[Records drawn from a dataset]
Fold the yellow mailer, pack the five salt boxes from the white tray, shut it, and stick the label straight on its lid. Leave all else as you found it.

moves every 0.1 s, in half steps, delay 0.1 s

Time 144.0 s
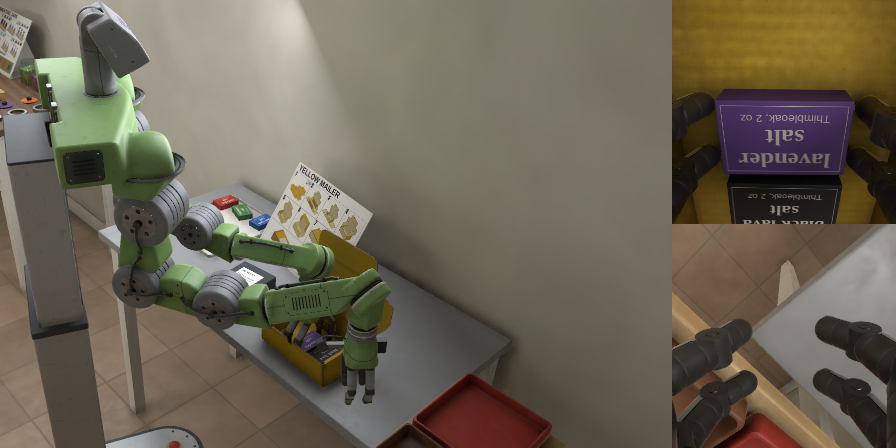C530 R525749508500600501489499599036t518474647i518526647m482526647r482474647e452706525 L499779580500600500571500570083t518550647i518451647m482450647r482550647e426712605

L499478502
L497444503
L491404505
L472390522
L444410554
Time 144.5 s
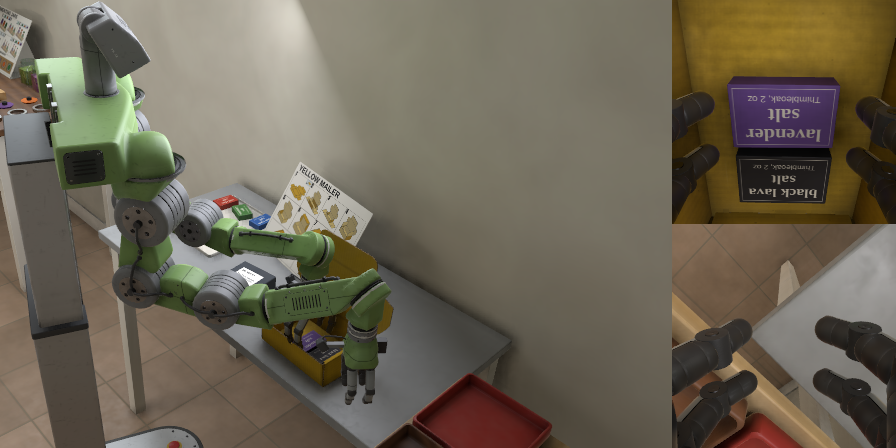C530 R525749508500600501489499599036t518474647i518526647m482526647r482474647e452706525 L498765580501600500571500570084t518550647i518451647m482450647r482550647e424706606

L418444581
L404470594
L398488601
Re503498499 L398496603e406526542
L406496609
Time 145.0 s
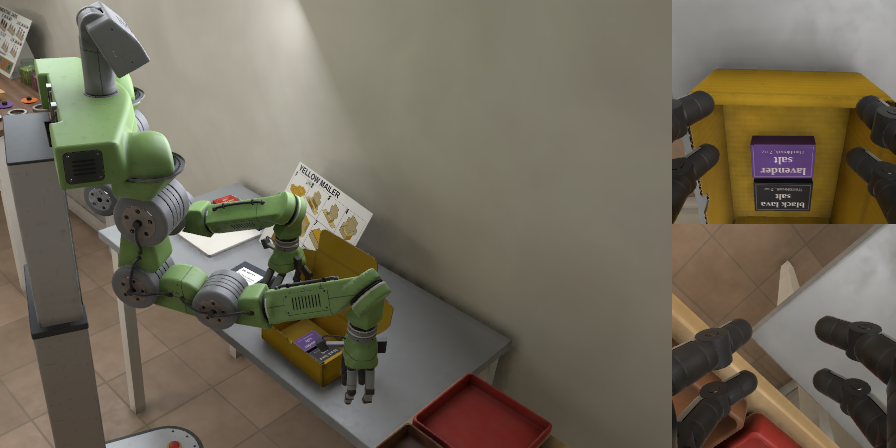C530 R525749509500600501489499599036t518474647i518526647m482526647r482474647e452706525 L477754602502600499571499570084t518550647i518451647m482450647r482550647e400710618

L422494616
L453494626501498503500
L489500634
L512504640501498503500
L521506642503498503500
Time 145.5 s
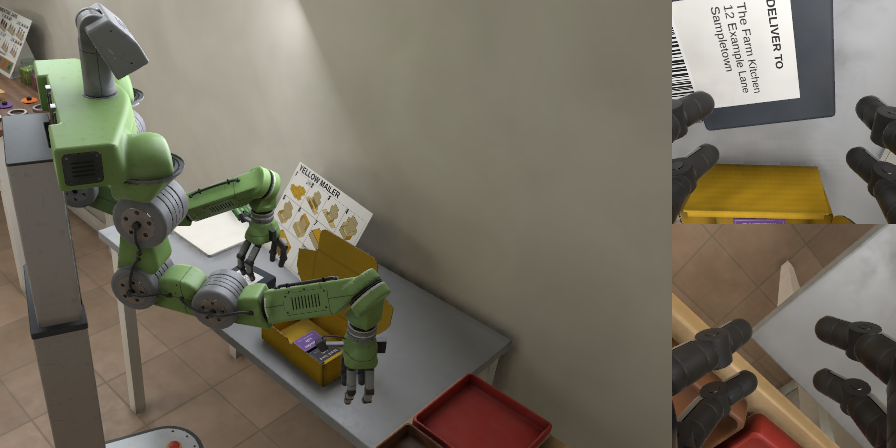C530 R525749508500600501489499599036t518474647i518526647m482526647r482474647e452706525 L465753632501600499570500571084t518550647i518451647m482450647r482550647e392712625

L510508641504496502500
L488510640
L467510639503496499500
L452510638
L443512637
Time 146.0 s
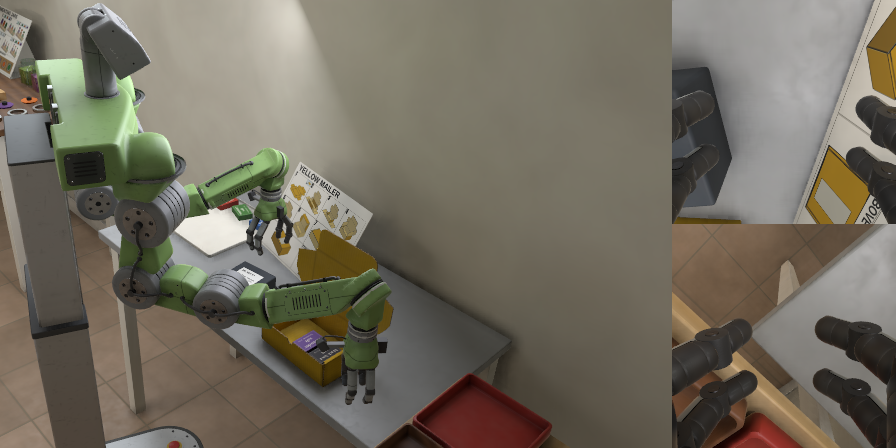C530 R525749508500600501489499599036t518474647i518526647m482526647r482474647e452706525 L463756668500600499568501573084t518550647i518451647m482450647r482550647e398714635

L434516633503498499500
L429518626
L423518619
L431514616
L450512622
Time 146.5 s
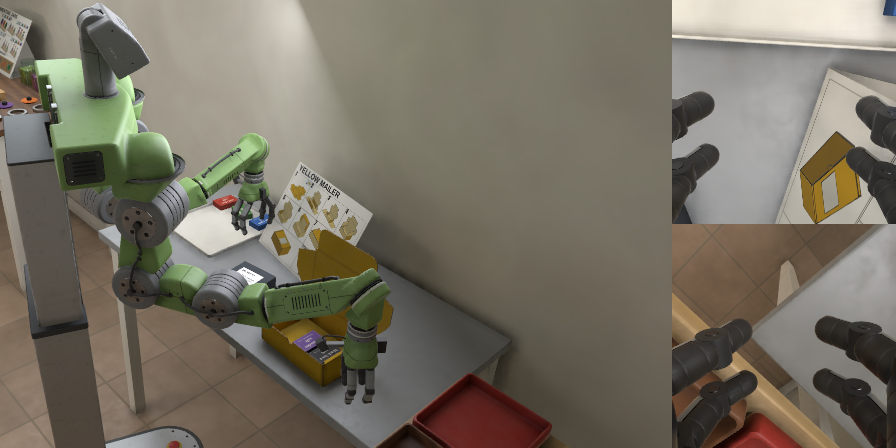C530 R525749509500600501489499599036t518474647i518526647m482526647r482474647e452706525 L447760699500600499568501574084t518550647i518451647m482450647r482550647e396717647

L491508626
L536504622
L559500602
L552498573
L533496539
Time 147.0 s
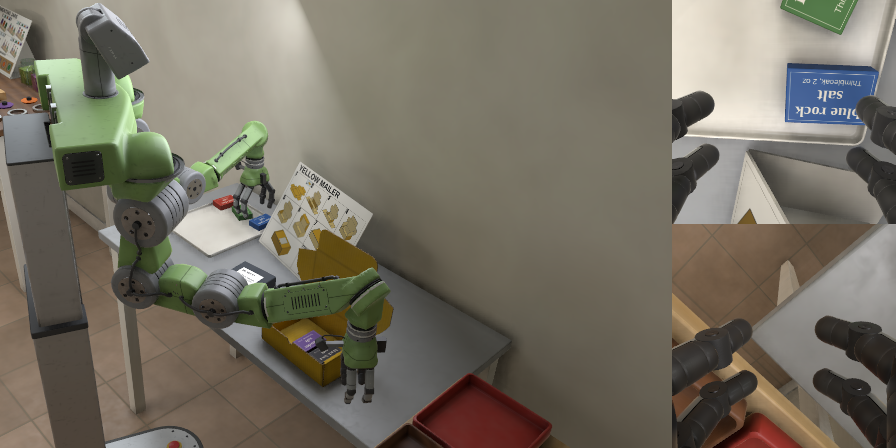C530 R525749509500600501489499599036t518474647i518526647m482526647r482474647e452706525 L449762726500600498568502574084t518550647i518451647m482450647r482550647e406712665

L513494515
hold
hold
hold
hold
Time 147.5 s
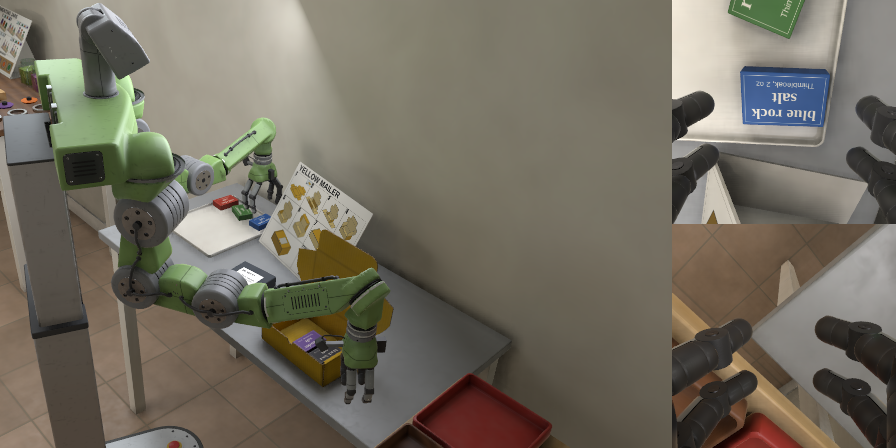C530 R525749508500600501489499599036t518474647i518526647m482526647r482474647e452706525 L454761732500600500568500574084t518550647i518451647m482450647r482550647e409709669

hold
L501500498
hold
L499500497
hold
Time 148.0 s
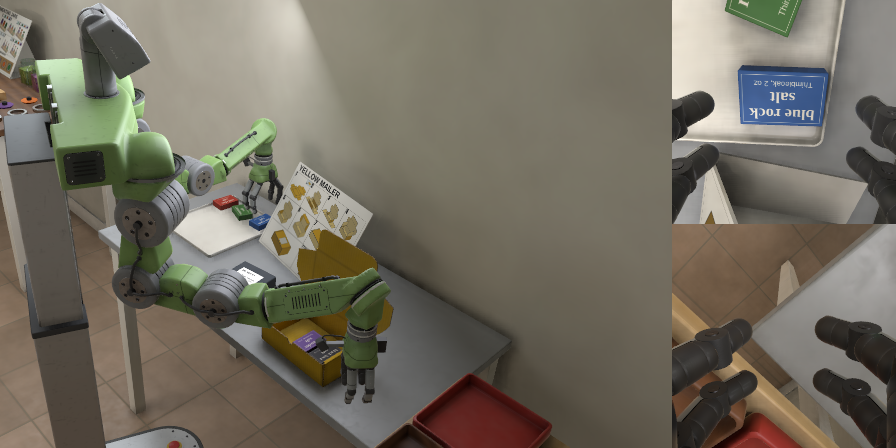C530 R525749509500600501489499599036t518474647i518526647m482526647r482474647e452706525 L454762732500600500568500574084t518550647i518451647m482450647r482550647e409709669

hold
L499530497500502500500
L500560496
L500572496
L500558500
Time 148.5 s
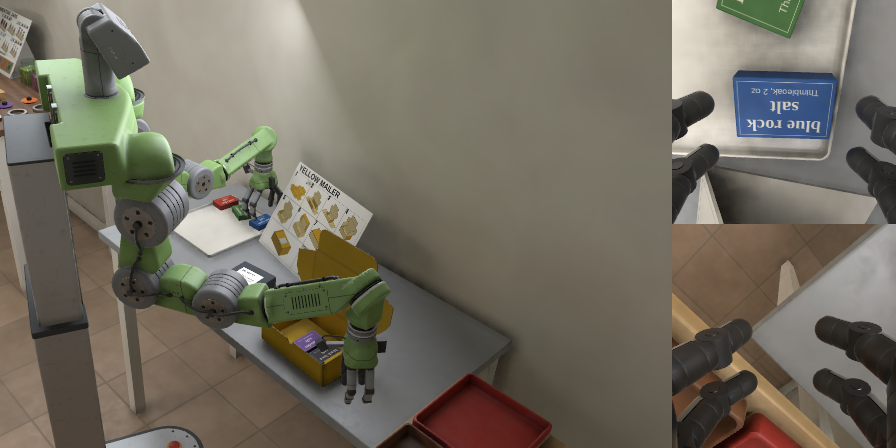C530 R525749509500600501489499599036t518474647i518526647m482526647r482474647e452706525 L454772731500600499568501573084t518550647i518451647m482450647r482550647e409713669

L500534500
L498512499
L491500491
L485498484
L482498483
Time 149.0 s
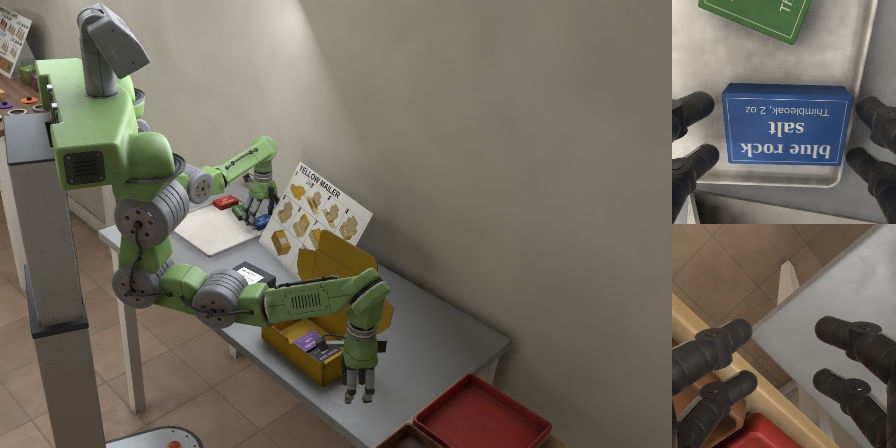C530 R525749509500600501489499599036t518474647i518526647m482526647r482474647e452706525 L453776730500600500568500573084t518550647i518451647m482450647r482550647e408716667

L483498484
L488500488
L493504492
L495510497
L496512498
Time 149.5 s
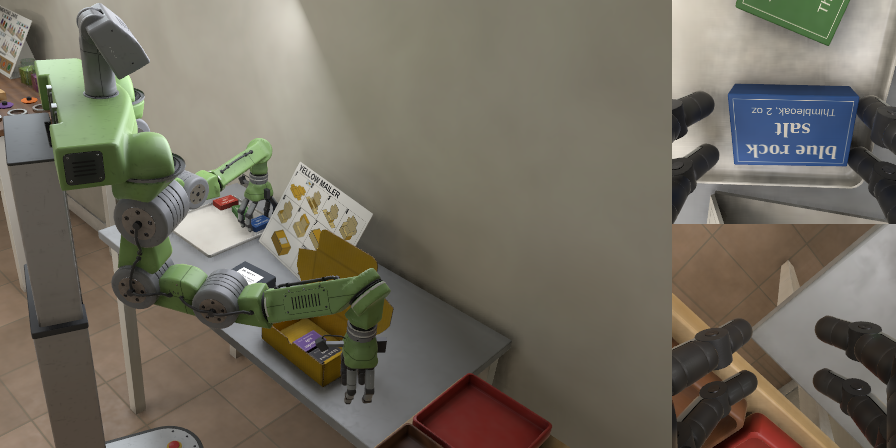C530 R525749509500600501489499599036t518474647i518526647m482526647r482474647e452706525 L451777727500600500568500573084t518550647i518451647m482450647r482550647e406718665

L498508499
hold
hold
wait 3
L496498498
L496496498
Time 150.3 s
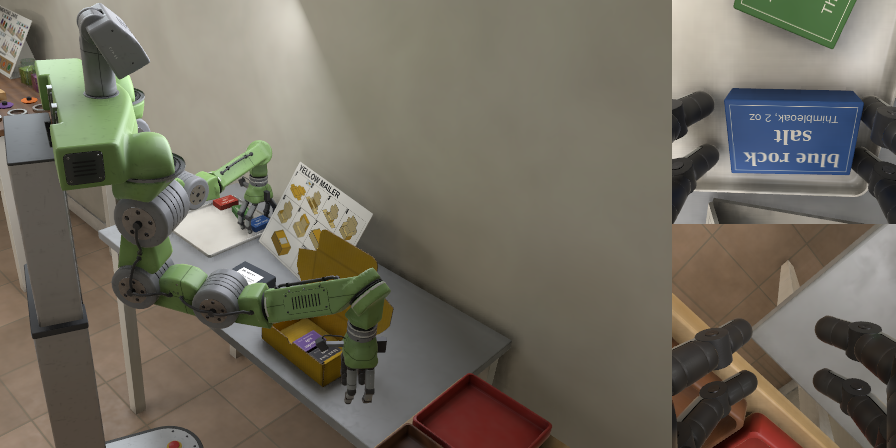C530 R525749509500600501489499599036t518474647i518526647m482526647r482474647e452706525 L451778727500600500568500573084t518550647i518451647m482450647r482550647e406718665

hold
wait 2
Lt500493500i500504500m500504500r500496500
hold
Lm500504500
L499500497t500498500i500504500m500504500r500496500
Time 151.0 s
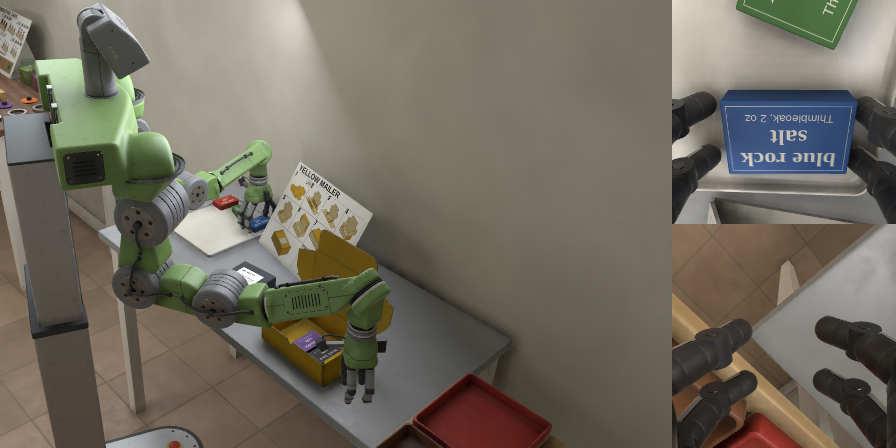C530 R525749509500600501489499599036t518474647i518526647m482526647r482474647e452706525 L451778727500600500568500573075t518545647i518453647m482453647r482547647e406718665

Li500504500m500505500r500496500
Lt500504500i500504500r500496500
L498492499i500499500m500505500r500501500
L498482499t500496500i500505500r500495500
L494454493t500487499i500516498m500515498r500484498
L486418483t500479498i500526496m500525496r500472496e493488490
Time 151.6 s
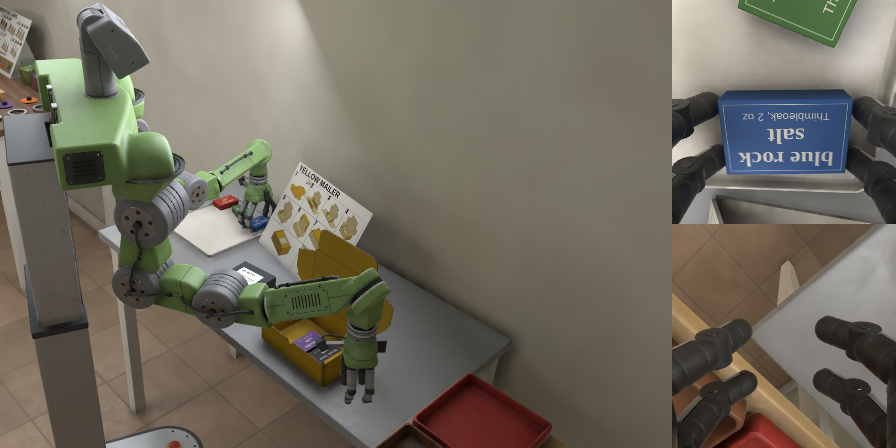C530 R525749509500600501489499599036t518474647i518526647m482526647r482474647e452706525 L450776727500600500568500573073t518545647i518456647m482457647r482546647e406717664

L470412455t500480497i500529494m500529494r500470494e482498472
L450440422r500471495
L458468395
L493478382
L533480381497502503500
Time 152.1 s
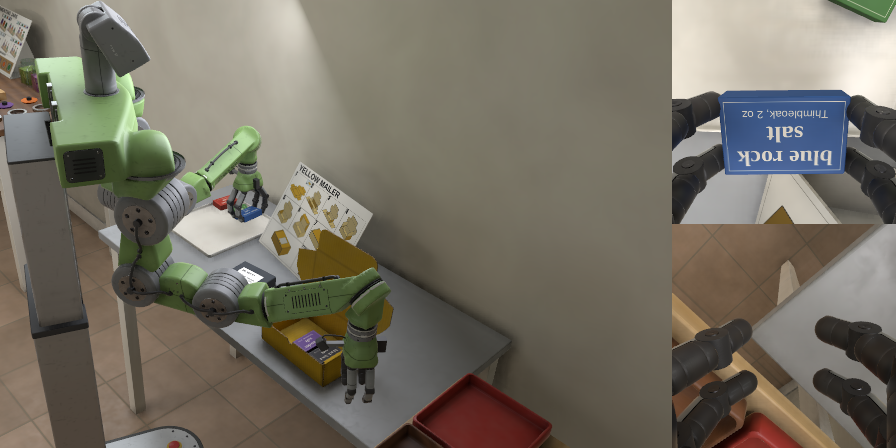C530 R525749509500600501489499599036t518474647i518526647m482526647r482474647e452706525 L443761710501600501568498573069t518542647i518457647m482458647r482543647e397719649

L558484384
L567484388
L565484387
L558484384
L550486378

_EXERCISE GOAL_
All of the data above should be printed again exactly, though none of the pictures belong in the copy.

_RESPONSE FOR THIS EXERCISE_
Fold the yellow mailer, pack the five salt boxes from the white tray, shut it, and stick the label straight on its lid. Leave all else as you found it.

moves every 0.1 s, in half steps, delay 0.1 s

Time 144.0 s
C530 R525749508500600501489499599036t518474647i518526647m482526647r482474647e452706525 L499779580500600500571500570083t518550647i518451647m482450647r482550647e426712605

L499478502
L497444503
L491404505
L472390522
L444410554
Time 144.5 s
C530 R525749508500600501489499599036t518474647i518526647m482526647r482474647e452706525 L498765580501600500571500570084t518550647i518451647m482450647r482550647e424706606

L418444581
L404470594
L398488601
Re503498499 L398496603e406526542
L406496609
Time 145.0 s
C530 R525749509500600501489499599036t518474647i518526647m482526647r482474647e452706525 L477754602502600499571499570084t518550647i518451647m482450647r482550647e400710618

L422494616
L453494626501498503500
L489500634
L512504640501498503500
L521506642503498503500
Time 145.5 s
C530 R525749508500600501489499599036t518474647i518526647m482526647r482474647e452706525 L465753632501600499570500571084t518550647i518451647m482450647r482550647e392712625

L510508641504496502500
L488510640
L467510639503496499500
L452510638
L443512637
Time 146.0 s
C530 R525749508500600501489499599036t518474647i518526647m482526647r482474647e452706525 L463756668500600499568501573084t518550647i518451647m482450647r482550647e398714635

L434516633503498499500
L429518626
L423518619
L431514616
L450512622
Time 146.5 s
C530 R525749509500600501489499599036t518474647i518526647m482526647r482474647e452706525 L447760699500600499568501574084t518550647i518451647m482450647r482550647e396717647

L491508626
L536504622
L559500602
L552498573
L533496539
Time 147.0 s
C530 R525749509500600501489499599036t518474647i518526647m482526647r482474647e452706525 L449762726500600498568502574084t518550647i518451647m482450647r482550647e406712665

L513494515
hold
hold
hold
hold
Time 147.5 s
C530 R525749508500600501489499599036t518474647i518526647m482526647r482474647e452706525 L454761732500600500568500574084t518550647i518451647m482450647r482550647e409709669

hold
L501500498
hold
L499500497
hold
Time 148.0 s
C530 R525749509500600501489499599036t518474647i518526647m482526647r482474647e452706525 L454762732500600500568500574084t518550647i518451647m482450647r482550647e409709669

hold
L499530497500502500500
L500560496
L500572496
L500558500
Time 148.5 s
C530 R525749509500600501489499599036t518474647i518526647m482526647r482474647e452706525 L454772731500600499568501573084t518550647i518451647m482450647r482550647e409713669

L500534500
L498512499
L491500491
L485498484
L482498483
Time 149.0 s
C530 R525749509500600501489499599036t518474647i518526647m482526647r482474647e452706525 L453776730500600500568500573084t518550647i518451647m482450647r482550647e408716667

L483498484
L488500488
L493504492
L495510497
L496512498
Time 149.5 s
C530 R525749509500600501489499599036t518474647i518526647m482526647r482474647e452706525 L451777727500600500568500573084t518550647i518451647m482450647r482550647e406718665

L498508499
hold
hold
wait 3
L496498498
L496496498
Time 150.3 s
C530 R525749509500600501489499599036t518474647i518526647m482526647r482474647e452706525 L451778727500600500568500573084t518550647i518451647m482450647r482550647e406718665

hold
wait 2
Lt500493500i500504500m500504500r500496500
hold
Lm500504500
L499500497t500498500i500504500m500504500r500496500
Time 151.0 s
C530 R525749509500600501489499599036t518474647i518526647m482526647r482474647e452706525 L451778727500600500568500573075t518545647i518453647m482453647r482547647e406718665

Li500504500m500505500r500496500
Lt500504500i500504500r500496500
L498492499i500499500m500505500r500501500
L498482499t500496500i500505500r500495500
L494454493t500487499i500516498m500515498r500484498
L486418483t500479498i500526496m500525496r500472496e493488490
Time 151.6 s
C530 R525749509500600501489499599036t518474647i518526647m482526647r482474647e452706525 L450776727500600500568500573073t518545647i518456647m482457647r482546647e406717664

L470412455t500480497i500529494m500529494r500470494e482498472
L450440422r500471495
L458468395
L493478382
L533480381497502503500
Time 152.1 s
C530 R525749509500600501489499599036t518474647i518526647m482526647r482474647e452706525 L443761710501600501568498573069t518542647i518457647m482458647r482543647e397719649

L558484384
L567484388
L565484387
L558484384
L550486378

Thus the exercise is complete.